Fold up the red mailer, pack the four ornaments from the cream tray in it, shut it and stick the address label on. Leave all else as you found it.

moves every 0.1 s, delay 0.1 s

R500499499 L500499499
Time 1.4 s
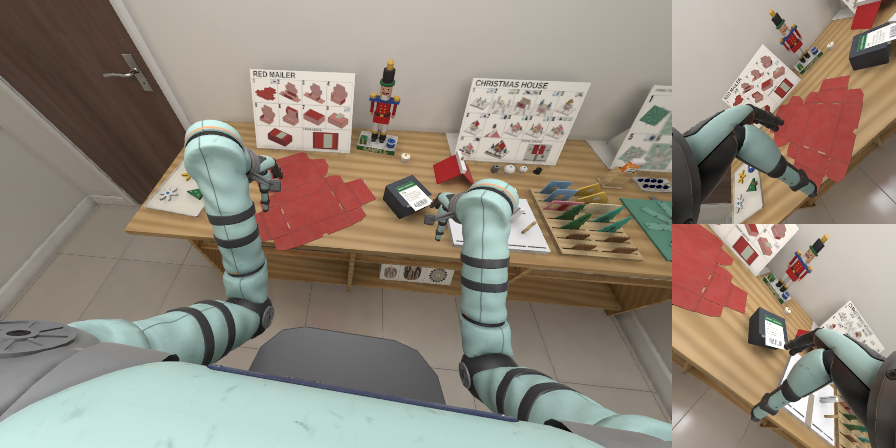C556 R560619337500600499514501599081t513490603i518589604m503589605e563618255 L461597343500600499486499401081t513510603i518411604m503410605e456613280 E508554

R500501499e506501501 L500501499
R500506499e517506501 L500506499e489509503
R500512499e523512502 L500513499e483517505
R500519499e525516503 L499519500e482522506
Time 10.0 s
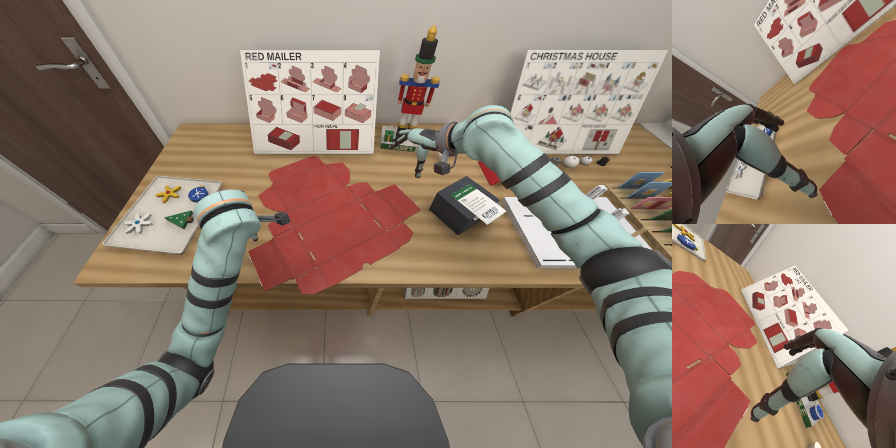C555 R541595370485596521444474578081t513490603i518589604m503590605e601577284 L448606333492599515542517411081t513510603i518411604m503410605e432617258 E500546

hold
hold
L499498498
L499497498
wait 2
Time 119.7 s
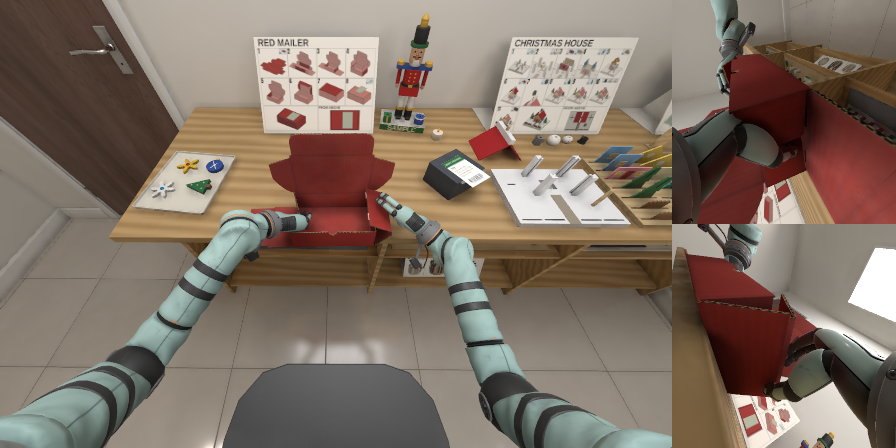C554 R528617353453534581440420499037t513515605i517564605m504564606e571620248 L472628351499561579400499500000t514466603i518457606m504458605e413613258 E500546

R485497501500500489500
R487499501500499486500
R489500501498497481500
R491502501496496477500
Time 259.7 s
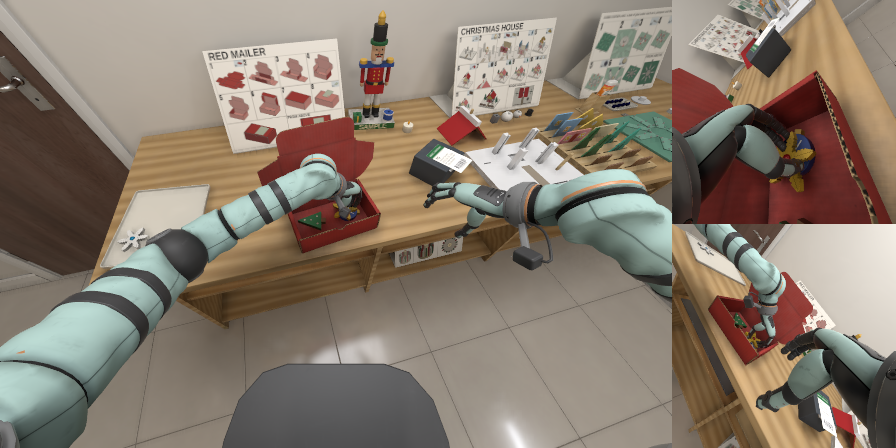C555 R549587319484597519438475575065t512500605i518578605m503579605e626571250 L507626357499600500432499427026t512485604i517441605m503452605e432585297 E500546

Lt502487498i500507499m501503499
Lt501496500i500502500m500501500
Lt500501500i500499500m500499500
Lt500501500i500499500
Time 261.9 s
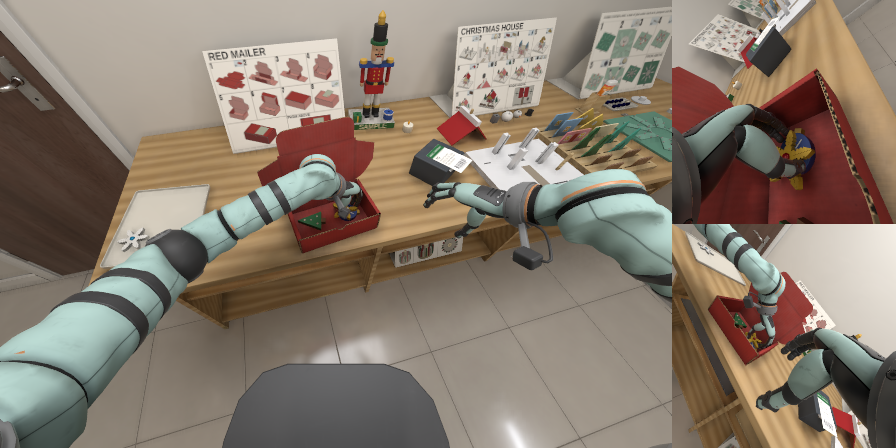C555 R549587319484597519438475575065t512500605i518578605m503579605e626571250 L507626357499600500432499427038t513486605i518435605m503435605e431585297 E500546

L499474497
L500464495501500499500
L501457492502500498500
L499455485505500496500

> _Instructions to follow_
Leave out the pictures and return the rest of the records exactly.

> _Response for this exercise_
Fold up the red mailer, pack the four ornaments from the cream tray in it, shut it and stick the address label on. Leave all else as you found it.

moves every 0.1 s, delay 0.1 s

R500499499 L500499499
Time 1.4 s
C556 R560619337500600499514501599081t513490603i518589604m503589605e563618255 L461597343500600499486499401081t513510603i518411604m503410605e456613280 E508554

R500501499e506501501 L500501499
R500506499e517506501 L500506499e489509503
R500512499e523512502 L500513499e483517505
R500519499e525516503 L499519500e482522506
Time 10.0 s
C555 R541595370485596521444474578081t513490603i518589604m503590605e601577284 L448606333492599515542517411081t513510603i518411604m503410605e432617258 E500546

hold
hold
L499498498
L499497498
wait 2
Time 119.7 s
C554 R528617353453534581440420499037t513515605i517564605m504564606e571620248 L472628351499561579400499500000t514466603i518457606m504458605e413613258 E500546

R485497501500500489500
R487499501500499486500
R489500501498497481500
R491502501496496477500
Time 259.7 s
C555 R549587319484597519438475575065t512500605i518578605m503579605e626571250 L507626357499600500432499427026t512485604i517441605m503452605e432585297 E500546

Lt502487498i500507499m501503499
Lt501496500i500502500m500501500
Lt500501500i500499500m500499500
Lt500501500i500499500
Time 261.9 s
C555 R549587319484597519438475575065t512500605i518578605m503579605e626571250 L507626357499600500432499427038t513486605i518435605m503435605e431585297 E500546

L499474497
L500464495501500499500
L501457492502500498500
L499455485505500496500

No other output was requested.